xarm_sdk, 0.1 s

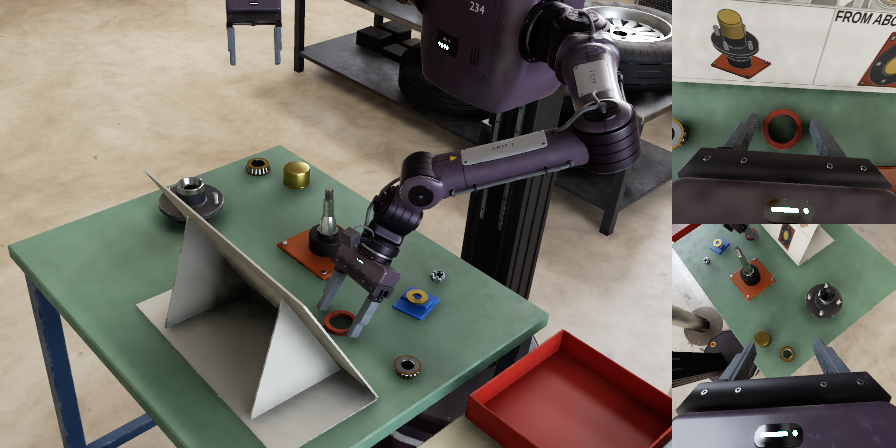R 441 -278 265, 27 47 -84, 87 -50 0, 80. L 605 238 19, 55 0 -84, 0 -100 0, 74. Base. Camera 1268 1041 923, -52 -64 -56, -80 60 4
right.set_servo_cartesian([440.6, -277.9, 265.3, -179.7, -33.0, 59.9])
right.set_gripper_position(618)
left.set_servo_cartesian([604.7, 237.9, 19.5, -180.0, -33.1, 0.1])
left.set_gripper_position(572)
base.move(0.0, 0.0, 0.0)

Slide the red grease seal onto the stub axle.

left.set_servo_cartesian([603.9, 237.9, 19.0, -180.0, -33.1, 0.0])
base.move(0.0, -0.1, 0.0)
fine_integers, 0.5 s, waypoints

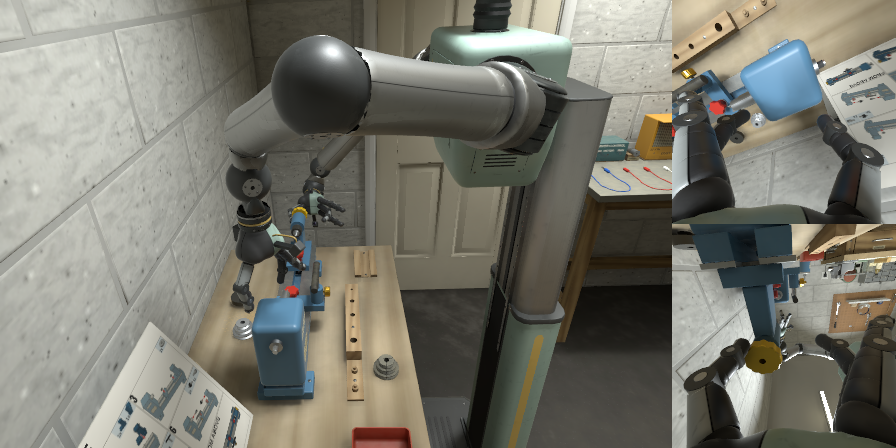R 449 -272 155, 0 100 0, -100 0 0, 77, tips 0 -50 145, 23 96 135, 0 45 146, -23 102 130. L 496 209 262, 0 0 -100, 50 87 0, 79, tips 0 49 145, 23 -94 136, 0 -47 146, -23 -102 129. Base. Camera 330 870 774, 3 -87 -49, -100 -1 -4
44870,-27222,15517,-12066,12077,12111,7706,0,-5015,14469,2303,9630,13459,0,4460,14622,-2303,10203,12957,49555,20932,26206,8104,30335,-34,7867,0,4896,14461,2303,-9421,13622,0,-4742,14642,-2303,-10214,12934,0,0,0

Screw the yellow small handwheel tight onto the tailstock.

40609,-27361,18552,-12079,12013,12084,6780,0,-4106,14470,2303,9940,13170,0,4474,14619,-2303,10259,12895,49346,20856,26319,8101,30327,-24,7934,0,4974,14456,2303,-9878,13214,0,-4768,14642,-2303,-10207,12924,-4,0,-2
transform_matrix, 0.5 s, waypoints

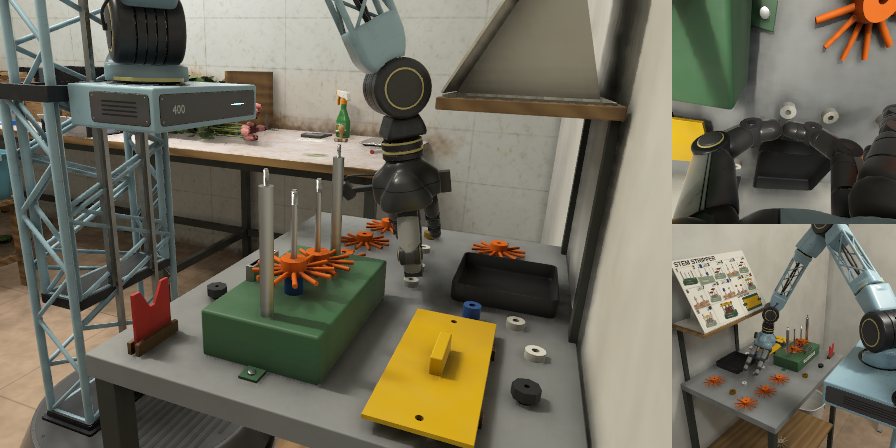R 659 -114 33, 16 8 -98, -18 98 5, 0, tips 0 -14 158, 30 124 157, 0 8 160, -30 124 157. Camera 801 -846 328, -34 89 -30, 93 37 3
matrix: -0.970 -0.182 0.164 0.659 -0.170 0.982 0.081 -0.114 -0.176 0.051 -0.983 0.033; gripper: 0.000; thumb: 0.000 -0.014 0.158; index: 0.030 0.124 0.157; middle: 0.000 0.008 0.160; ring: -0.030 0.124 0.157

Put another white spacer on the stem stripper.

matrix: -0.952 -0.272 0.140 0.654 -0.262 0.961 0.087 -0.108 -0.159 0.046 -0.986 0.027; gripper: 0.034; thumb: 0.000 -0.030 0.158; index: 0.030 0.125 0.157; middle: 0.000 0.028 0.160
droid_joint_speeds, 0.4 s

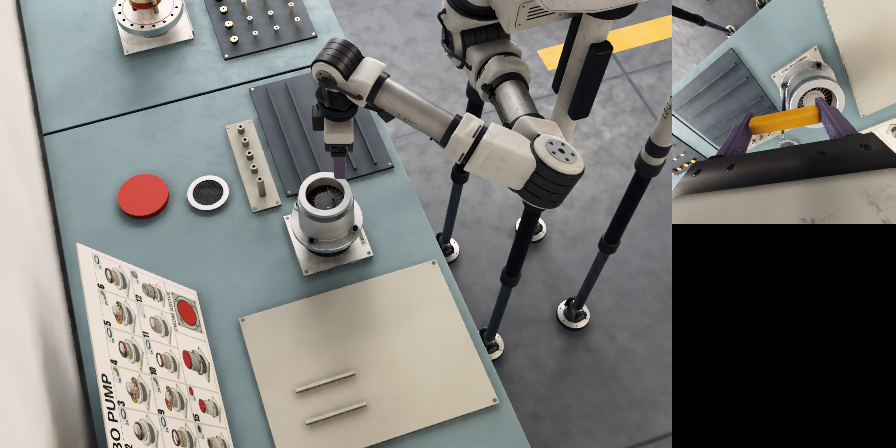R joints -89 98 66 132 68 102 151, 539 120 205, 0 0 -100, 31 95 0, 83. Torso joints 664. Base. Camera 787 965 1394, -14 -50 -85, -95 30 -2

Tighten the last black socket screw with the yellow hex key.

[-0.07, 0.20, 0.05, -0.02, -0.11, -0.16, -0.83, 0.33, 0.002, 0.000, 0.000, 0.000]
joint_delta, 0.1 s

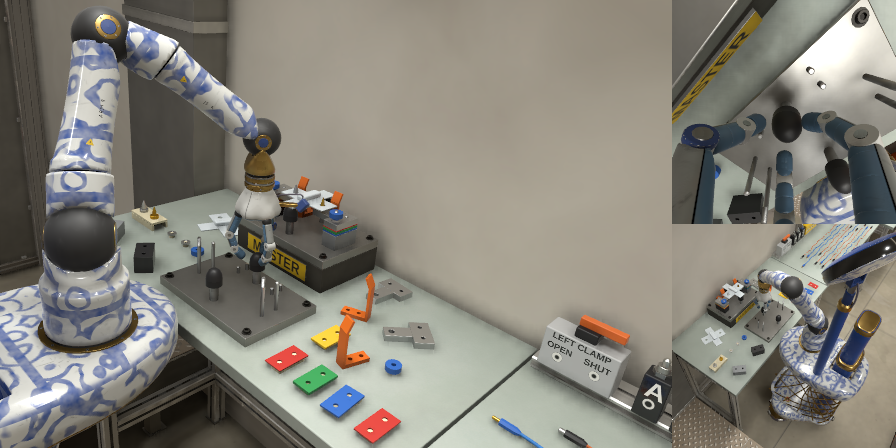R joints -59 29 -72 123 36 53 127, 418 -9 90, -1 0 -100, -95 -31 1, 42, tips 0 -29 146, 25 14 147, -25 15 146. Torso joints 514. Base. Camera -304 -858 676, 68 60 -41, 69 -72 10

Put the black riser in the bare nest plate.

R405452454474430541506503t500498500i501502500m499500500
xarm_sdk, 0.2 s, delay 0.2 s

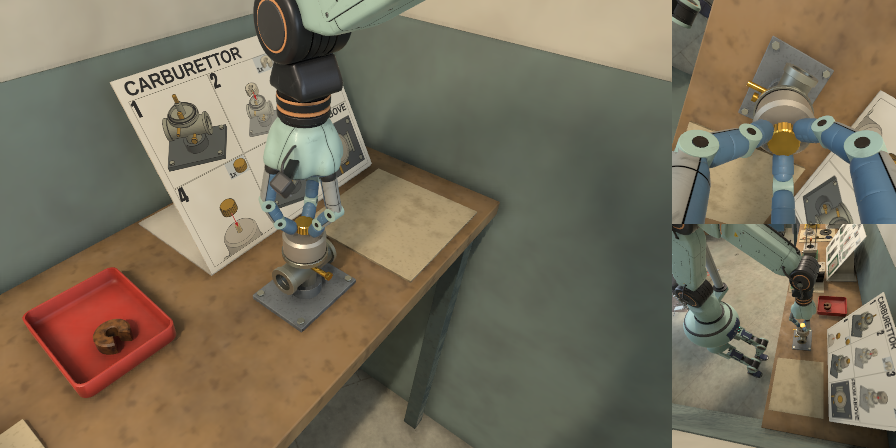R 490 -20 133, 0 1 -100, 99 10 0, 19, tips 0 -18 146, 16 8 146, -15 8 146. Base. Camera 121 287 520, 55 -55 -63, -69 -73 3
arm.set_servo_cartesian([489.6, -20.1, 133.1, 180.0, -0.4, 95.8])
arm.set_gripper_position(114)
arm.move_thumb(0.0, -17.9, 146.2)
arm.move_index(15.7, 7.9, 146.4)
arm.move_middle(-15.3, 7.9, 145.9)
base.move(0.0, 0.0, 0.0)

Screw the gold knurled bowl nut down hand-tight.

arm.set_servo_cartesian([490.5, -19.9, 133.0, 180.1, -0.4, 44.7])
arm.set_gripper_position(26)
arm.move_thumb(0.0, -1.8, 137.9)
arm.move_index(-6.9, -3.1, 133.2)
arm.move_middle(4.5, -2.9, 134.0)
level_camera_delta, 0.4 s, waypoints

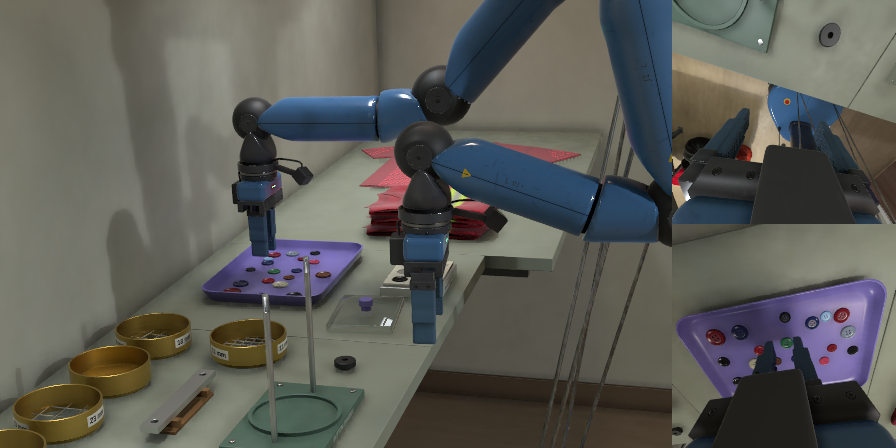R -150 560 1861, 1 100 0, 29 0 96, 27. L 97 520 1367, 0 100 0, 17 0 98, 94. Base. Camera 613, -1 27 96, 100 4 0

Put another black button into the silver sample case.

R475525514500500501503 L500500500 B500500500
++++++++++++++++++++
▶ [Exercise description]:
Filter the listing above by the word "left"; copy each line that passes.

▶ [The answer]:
left.set_servo_cartesian([604.7, 237.9, 19.5, -180.0, -33.1, 0.1])
left.set_gripper_position(572)
left.set_servo_cartesian([603.9, 237.9, 19.0, -180.0, -33.1, 0.0])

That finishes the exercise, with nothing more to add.